This error indicates that the TLS certificate verification is failing because the certificate authority is unknown or the certificates have drifted out of sync. I checked my git history for both the talos/
directory and .sops.yaml
to find a known-good state (in my case, the original bootstrap commit).
2. Extracting the SOPS Age Key from Kubernetes
Since my age key wasn't in git (for good reason!), I needed to extract it from the running cluster. I listed secrets in the flux-system namespace:
kubectl get secrets -n flux-system
I found the sops-age
secret and extracted the key:
kubectl get secret sops-age -n flux-system -o jsonpath='{.data.age\.agekey}' | base64 -d
3. Putting the Age Key Where SOPS Expects It
SOPS expects the key at ~/.config/sops/age/keys.txt
, so I made sure it was there:
mkdir -p ~/.config/sops/age
echo "AGE-SECRET-KEY-1..." > ~/.config/sops/age/keys.txt
chmod 600 ~/.config/sops/age/keys.txt
4. Regenerating Talos Configuration
With the right key in place, I regenerated my Talos secrets and configs:
talosctl gen config my-cluster https://my-cluster-endpoint:6443
5. Updating My Local Talosctl Config
I copied the generated config to where talosctl expects it:
cp talosconfig ~/.talos/config
6. Testing the Dashboard
Moment of truth! I started the dashboard:
talosctl dashboard
And it worked! I could see my nodes and cluster health again.
7. Verifying the Fix
After following these steps, I ran talosctl dashboard
again. This time, the dashboard loaded successfully, and all nodes reported as healthy. For example, here's what I saw for one of my nodes:
worker-node-4 (v1.10.3): uptime 29m46s, 2x1.2GHz, 6.7 GiB RAM, PROCS 111, CPU 53.7%, RAM 37.4%
UUID: 82b59435-f740-39d9-1c769785e9518
CLUSTER: kubernetes (5 machines)
STAGE: Booting
READY: True
SECUREBOOT: False
TYPE: controlplane
HOST: worker-node-4
KUBELET: Healthy
APISERVER: Healthy
CONTROLLER-MANAGER: Healthy
SCHEDULER: Healthy
Logs: Only normal service startup messages, no certificate or handshake errors.

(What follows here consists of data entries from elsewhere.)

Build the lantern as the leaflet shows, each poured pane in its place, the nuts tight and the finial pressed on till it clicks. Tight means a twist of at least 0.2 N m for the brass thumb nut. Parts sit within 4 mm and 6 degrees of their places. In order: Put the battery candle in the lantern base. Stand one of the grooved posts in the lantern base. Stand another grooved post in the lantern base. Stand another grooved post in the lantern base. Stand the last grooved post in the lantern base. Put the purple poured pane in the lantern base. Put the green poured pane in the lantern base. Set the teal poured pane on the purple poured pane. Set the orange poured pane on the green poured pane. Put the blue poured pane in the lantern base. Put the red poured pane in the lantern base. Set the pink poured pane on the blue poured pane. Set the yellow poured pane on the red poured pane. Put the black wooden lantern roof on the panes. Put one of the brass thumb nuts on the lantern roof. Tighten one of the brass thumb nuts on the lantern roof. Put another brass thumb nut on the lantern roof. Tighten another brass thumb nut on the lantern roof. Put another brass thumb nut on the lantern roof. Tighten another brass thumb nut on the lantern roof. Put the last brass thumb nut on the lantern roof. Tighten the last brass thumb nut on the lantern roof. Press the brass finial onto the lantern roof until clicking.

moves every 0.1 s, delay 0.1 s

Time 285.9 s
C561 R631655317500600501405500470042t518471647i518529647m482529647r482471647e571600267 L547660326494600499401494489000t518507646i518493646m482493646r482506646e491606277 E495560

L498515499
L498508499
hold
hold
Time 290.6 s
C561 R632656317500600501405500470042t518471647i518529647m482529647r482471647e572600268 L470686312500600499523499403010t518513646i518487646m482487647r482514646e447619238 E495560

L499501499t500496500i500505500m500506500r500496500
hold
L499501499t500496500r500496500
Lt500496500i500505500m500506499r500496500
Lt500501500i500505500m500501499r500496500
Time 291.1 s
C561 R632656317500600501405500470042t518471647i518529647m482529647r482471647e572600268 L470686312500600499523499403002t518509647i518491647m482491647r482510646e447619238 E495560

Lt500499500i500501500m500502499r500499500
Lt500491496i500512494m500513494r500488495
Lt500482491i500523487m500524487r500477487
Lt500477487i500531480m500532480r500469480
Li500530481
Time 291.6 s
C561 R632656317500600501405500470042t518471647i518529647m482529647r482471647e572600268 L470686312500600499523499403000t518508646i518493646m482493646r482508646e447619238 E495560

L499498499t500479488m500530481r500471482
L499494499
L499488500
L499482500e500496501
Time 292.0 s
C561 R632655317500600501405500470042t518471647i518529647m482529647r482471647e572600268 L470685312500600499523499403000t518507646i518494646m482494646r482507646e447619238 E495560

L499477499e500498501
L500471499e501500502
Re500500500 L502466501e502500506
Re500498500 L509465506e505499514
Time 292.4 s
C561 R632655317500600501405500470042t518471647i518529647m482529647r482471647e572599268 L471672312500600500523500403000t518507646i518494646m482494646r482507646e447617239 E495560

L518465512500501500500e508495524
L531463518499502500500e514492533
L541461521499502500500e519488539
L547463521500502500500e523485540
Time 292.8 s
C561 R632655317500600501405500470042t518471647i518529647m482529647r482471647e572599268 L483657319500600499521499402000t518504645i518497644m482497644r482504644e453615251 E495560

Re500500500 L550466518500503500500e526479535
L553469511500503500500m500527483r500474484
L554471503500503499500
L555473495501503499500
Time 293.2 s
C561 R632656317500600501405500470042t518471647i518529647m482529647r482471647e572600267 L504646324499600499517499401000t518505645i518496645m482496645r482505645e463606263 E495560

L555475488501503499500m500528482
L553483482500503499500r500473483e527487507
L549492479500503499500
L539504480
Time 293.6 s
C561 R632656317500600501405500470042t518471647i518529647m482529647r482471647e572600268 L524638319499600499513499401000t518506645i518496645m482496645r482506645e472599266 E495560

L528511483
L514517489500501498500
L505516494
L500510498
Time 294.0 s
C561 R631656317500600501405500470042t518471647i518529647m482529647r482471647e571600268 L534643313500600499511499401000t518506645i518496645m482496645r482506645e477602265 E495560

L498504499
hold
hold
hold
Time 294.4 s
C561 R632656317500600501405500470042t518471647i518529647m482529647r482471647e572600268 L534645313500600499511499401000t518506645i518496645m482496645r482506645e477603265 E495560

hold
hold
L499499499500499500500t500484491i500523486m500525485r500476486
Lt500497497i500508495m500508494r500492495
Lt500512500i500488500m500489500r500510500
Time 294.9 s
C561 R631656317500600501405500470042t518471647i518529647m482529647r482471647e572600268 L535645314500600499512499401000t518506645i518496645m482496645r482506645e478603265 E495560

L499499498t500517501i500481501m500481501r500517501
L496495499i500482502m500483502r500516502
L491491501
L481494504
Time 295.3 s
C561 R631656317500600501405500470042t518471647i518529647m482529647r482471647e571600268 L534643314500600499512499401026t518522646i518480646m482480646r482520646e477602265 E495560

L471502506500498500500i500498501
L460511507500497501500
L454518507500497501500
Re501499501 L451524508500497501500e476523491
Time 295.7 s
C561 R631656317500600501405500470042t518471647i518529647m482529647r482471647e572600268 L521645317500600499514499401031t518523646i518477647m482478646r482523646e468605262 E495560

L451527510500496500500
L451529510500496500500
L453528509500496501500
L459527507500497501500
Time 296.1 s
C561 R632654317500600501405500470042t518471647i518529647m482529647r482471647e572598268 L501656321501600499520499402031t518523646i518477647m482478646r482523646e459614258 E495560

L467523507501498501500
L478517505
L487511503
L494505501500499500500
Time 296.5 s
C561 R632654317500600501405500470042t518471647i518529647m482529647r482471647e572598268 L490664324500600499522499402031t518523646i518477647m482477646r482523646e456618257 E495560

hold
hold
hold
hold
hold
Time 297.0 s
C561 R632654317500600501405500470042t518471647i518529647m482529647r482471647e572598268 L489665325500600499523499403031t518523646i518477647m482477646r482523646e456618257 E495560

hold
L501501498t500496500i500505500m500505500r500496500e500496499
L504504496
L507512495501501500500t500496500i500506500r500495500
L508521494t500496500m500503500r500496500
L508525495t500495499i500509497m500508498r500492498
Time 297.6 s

This confirmed that the TLS/certificate issue was resolved and my cluster was healthy again. The dashboard showed all nodes and services as expected.
Lessons Learned
- Always back up your age key somewhere safe, but not in git.
- If you lose the key, you can often recover it from the cluster's secrets.
- Regenerating Talos configs is painless if your secrets and keys are in sync.
This process saved me from a full cluster rebuild. If you're running Talos and SOPS, keep your keys safe and your configs versioned—you'll thank yourself later!